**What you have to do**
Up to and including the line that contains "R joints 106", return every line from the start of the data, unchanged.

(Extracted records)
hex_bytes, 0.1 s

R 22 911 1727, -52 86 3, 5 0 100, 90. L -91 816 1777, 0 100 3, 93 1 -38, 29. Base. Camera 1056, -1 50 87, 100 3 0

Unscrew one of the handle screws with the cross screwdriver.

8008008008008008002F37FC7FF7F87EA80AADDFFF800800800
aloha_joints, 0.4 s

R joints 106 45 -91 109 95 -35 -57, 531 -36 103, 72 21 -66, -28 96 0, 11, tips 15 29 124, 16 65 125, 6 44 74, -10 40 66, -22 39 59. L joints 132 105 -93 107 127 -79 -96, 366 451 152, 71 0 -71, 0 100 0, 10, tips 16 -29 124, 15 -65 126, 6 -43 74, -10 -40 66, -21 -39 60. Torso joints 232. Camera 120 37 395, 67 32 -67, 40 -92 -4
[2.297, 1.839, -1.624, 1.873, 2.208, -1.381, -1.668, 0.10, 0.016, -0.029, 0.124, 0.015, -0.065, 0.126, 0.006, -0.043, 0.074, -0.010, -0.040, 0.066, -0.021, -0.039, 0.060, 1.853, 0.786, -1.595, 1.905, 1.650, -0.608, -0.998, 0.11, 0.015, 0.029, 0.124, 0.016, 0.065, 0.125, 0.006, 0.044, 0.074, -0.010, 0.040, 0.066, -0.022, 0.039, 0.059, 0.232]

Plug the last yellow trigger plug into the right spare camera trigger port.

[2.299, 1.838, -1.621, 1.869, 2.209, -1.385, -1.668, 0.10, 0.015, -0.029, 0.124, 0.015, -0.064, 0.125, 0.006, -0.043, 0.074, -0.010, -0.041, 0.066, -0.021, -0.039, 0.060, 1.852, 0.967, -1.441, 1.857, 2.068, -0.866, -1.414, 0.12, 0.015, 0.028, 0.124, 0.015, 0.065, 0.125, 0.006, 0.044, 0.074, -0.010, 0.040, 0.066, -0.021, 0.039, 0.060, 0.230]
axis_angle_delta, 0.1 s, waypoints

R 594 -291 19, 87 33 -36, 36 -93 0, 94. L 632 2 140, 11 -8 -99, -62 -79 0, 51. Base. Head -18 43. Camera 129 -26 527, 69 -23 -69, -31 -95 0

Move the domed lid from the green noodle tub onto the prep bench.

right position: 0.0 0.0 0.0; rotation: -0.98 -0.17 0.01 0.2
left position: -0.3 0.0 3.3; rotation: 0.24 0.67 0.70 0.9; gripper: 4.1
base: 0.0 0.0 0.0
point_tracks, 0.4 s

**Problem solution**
hex_bytes, 0.1 s

R 22 911 1727, -52 86 3, 5 0 100, 90. L -91 816 1777, 0 100 3, 93 1 -38, 29. Base. Camera 1056, -1 50 87, 100 3 0

Unscrew one of the handle screws with the cross screwdriver.

8008008008008008002F37FC7FF7F87EA80AADDFFF800800800
aloha_joints, 0.4 s

R joints 106 45 -91 109 95 -35 -57, 531 -36 103, 72 21 -66, -28 96 0, 11, tips 15 29 124, 16 65 125, 6 44 74, -10 40 66, -22 39 59. L joints 132 105 -93 107 127 -79 -96, 366 451 152, 71 0 -71, 0 100 0, 10, tips 16 -29 124, 15 -65 126, 6 -43 74, -10 -40 66, -21 -39 60. Torso joints 232. Camera 120 37 395, 67 32 -67, 40 -92 -4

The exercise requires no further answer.